Carlos Ferreira, guardião das máscaras de Sendim: "A máscara é o mundo que nos rodeia"
As palavras mágicas são secretas — talvez em mirandês. Estamos em Sendim, no fim do mundo, onde as máscaras são moldadas a formão e goiva.
Estamos em Sendim. Estamos à porta da Caverna de Ali Babá. "E quem conhece as palavras mágicas é que entra". Carlos Ferreira disse-as por nós e mostrou-nos os tesouros que lá guarda, a arte por lapidar, os troncos (de nogueira, de choupo, de olmo, de laranjeira, de azinheira, de amieiro...) que vão ser rachados a meio e moldados em máscaras, almas gémeas separadas e penduradas nas paredes como troféus de caça. "A máscara é o mundo que nos rodeia."
"Estamos no sítio onde eu procedo ao crime. Uma coisa singela, muito simples", diz Carlos, 58 anos, que se lembra de surripiar a navalha ao pai para "afiar paus". "Emprestar era difícil... que nós partíamos o bico". Ainda cá está "a velha enxó" do bisavô Francisco entre muitas ferramentas. "Não há assim muito aparato, muita maquinaria. São essencialmente coisas para furar, lixar e motosserras", enumera, destacando "os formões e as goivas". "O meu pai Abílio era artesão. As máscaras não eram a temática dele. Fazia muitas miniaturas: de rocas, de reco-recos, de carros de bois... E a minha mãe era artesã na área da lã de ovelha: fiava, tricotava..." A linhagem de artistas prolongou-se no tempo.
Chega um tronco à oficina e Carlos dá-lhe um corte longitudinal, expondo duas faces que depois serão desbastadas. A madeira da máscara deve ser uma madeira leve. "Porque a máscara é para o ritual. E o ritual pode muitas vezes demorar quatro, cinco, seis horas. Quanto mais leve for a madeira da máscara que traz a pessoa que encarna o ritual, melhor. É muito físico. As pessoas correm e saltam!", explica o artesão que guarda mais ou menos 120 peças em permanência — entre a sua colecção intocável e máscaras que vai vendendo entre os 100 e os mil euros.

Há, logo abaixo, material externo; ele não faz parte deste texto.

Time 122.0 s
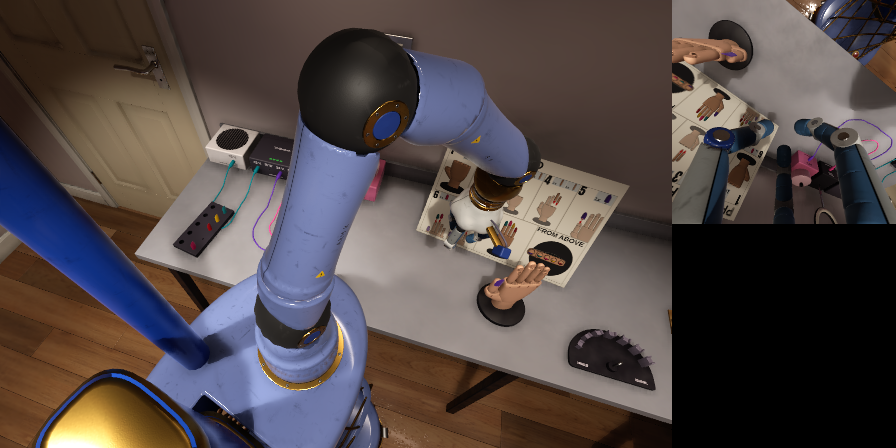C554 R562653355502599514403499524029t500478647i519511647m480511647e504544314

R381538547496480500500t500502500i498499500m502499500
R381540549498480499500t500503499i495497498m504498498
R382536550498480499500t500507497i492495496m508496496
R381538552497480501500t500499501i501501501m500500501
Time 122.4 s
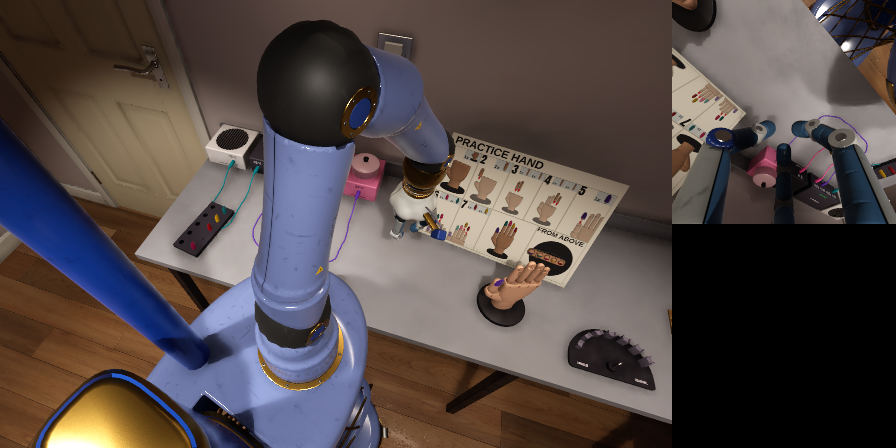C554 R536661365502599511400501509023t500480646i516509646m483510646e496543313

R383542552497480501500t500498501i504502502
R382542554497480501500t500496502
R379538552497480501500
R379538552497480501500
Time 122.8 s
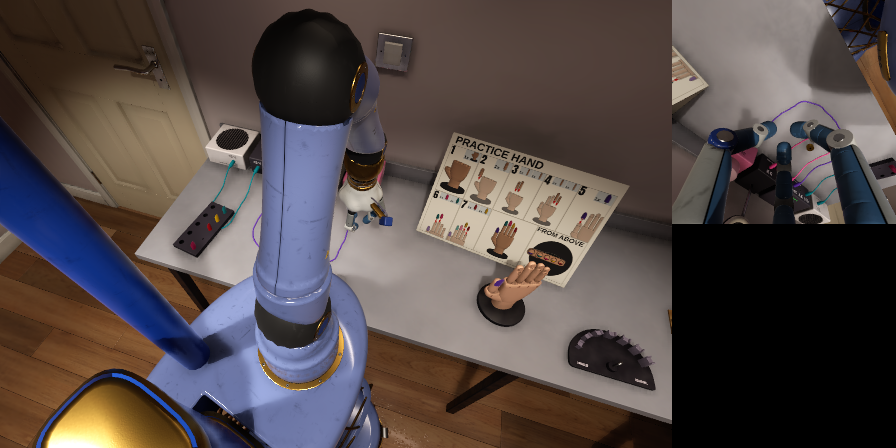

Pode ser um disfarce, um objecto lúdico, religioso ou artístico. "Tanto pode revelar como esconder uma identidade ou, ainda, transformar a vida de quem a usa", aponta Carlos, multifacetado como as gentes de Sendim (formado em Geografia do lançamento Regional, assina o belo livro L Miu Purmeiro Lhibro an Mirandés e gere o hotel rural La Tenerie, que significa fábrica de curtumes em mirandês, e onde funcionou uma ligada à diáspora judaica, entre os séculos XVI e XVIII).
Estamos no interior da Caverna de Ali Babá. Estamos em Sendim. Estamos no fim do mundo. "O sangue demora mais a chegar às extremidades do corpo humano, aos dedos dos pés e das mãos. E por isso temos mais problemas de circulação. No resto é igual. A capital significa cabeça. Tudo o que a cabeça pensa demora mais a irradiar até às pontas." Em Trás-os-Montes, sugere Carlos Ferreira, "ficou um espaço, um território que preservou muito a ancestralidade — como o Mirandês, uma língua que se manteve viva por causa do isolamento."
A máscara "existe em todo o lado do mundo". Mas nesta zona do país as máscaras são descaradas, ajudam a revelar barreiras de comunicação com o Litoral, esse privilegiado. "Os caminhos vão afunilando", explica. "Para entrar em Lisboa temos cinco ou seis auto-estradas, com várias faixas em cada uma. E depois os caminhos vão estreitando, estreitando, estreitando até que aqui chegamos. Aqui há alcatrão desde que se fizeram as barragens. Antes havia caminhos de terra batida para burros."
Das fraquezas, os artesãos e outros criativos fazem forças, formões e goivas em riste. "Hoje em dia, estamos numa outra fase a nível civilizacional, vivemos um tempo de mundialização. O facto de nos termos preservado, ajuda-nos. Porque do ponto de vista das potencialidades turísticas o que conta mais é a diferenciação. Nós somos diferentes dos outros. E por sermos diferentes vale a pena ver. Hoje há que cultivar a diferença. Porque a mundialização uniformiza-nos."